The International Space Station hit a major milestone today, marking 15 years in space.
On Nov. 20, 1998, the Russian Space Agency , now known as Roscosmos, launched a Proton rocket that carried a pressurized module, named Zarya, or sunrise, into Earth's orbit.
Zarya was the first piece of the International Space Station. It provided the main point of orientation control, communications and electrical power while the station was eventually built out with other modules and elements.
That one fateful launch was the beginning of what has become the largest international cooperative effort in space.
Today, the space station is home to a rotating crew of astronauts from organizations and countries including NASA, the European Space Agency, Russia and Japan. More than 200 people from 15 countries have lived and worked there.
The orbiting station, which has been built out to the size of a football field and carries several robotic arms, a talking robot and a humanoid robot, has also been the site of about 1,500 scientific experiments .
According to NASA, the station, with a mass of almost 1 million pounds, is second only to the moon as the brightest object in the night sky.
Fifty-two computers run the systems onboard the station, which travels the equivalent distance to the moon and back in about a day.

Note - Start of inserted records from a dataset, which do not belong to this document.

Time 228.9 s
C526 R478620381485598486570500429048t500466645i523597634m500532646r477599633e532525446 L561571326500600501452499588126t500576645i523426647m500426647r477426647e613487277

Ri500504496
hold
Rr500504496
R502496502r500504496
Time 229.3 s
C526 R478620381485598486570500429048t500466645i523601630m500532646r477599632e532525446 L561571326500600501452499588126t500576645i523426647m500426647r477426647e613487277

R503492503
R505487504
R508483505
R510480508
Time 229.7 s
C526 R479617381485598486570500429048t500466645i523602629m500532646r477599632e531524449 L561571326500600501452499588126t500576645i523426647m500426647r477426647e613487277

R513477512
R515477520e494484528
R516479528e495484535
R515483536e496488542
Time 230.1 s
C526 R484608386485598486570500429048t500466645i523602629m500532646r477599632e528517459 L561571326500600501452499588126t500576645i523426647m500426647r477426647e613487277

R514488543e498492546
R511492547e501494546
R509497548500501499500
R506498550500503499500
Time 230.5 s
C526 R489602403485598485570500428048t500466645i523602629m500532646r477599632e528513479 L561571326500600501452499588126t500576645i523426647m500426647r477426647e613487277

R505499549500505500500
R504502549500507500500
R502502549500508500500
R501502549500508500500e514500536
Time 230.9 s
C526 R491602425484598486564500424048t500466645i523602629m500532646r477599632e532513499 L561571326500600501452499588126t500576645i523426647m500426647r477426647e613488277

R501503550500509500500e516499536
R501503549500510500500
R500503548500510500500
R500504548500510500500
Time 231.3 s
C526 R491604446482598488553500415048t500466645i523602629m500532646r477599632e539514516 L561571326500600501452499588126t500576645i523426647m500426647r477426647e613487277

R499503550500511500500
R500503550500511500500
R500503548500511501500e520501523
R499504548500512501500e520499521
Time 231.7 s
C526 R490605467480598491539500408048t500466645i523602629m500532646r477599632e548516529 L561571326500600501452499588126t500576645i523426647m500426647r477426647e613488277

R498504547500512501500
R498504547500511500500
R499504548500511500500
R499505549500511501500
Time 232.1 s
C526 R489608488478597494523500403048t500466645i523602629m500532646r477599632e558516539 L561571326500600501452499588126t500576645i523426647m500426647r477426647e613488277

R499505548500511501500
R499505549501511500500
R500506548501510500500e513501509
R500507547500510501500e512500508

"There's much more to be learned aboard the station and I look forward eagerly to the milestones of the coming years," said Charles Bolden, NASA administrator in a video posted online today. "It's our home in orbit where we're learning to live and work in space for the long term. It's integral to our exploration strategy. It's a unique global resource."
He also noted that scientists from 69 countries have been able to send their experiments to be conducted on the space station.
"Astronauts from many countries demonstrate what is achievable when nations work together toward common goals that improve life everywhere," Bolden added.
A few weeks after Zarya was launched, NASA's Space Shuttle Endeavour lifted off, carrying Unity, the first U.S. piece of the station.
Built on opposite sides of the planet, Unity was joined with Zarya, making the space station an international effort.
Since that first pairing, the space station grew over the years, piece by piece. Additions to the orbiter came from three continents.
The space station was considered complete on Feb. 24, 2011, when assembly was finished on the Italian module, Leonardo.
The first crew to live aboard the space station launched on a Soyuz spacecraft on Oct. 31, 2000, as Expedition 1, and consisted of one NASA astronaut, Commander Bill Shepherd, and two Russian cosmonauts, Sergei Krikalev and Yuri Gidzenko.